3. Literature: Write How You Want To Write
Her personality was her prose. Xiao Hong stubbornly followed her own muse. Her work defies easy categorization—devoid of philosophical treatise or propagandistic (zhèng néngliàng – positive energy). She was largely self-taught, a writer who worked on instinct. In her seminal work, The Field of Life and Death, the character Jin Zhi stands as a powerful testament to her own struggles. Jin Zhi’s tragic journey, from a fleeting love to a life crushed under the weight of patriarchy and war, mirrors Xiao Hong’s own. Through Jin Zhi, Xiao Hong refracts her own emotional identification and self-awareness, exposing the suppressed reality of female existence.
She possessed a natural, untamed energy that actively resisted the (zhěnghé – integration) and (guīxùn – discipline) of literary theory. In a conversation with fellow writer Nie Gannu, who tried to instruct her on the proper rules for novel-writing, she became “dizzy” with the theories and childishly, brilliantly retorted: “I don’t believe that. There are all kinds of authors, there are all kinds of novels… I’ll write how I want to write.” In her (tiānzhēn – innocence) and (zhíniù – obstinacy), she unconsciously safeguarded the essential nature of literature itself. In Tales of Hulan River, she used her lack of worldliness to achieve a sublime, poetic return to her homeland, finding a unique way to express her inner world and dwell within it poetically.

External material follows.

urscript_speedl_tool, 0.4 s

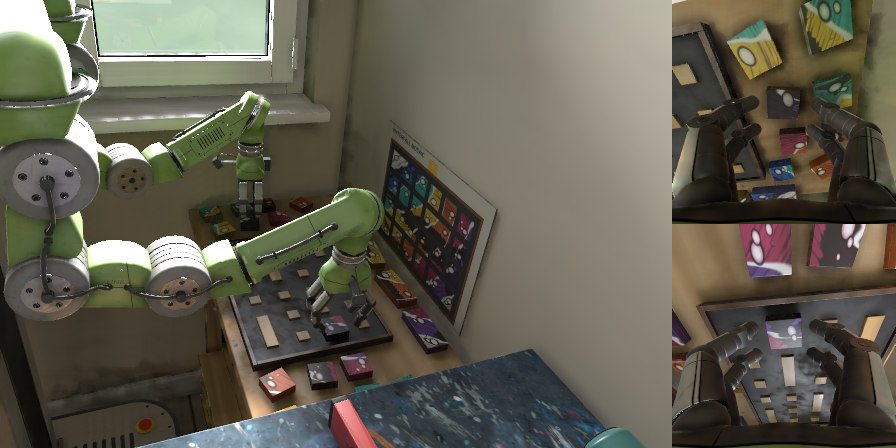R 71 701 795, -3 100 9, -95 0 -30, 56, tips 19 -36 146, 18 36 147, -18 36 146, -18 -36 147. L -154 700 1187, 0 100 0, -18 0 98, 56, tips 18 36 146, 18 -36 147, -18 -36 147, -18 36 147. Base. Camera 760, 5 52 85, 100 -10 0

As Professor Tan Guilin summarized, “Xiao Hong was an experiential, emotional, autobiographical female writer. The more she was lost in the fog of personal feeling and existential illusion, the more her innate talent and unique personality could be fully expressed.” She was utterly unique. An ancient Greek philosopher once said that one day we will go home and laugh with the gods about all the grievances along the way. For Xiao Hong, this (sùmìng – fate) of suffering, and the suffering of her fate, became her final epitaph—and the source of her unforgettable literary bloom.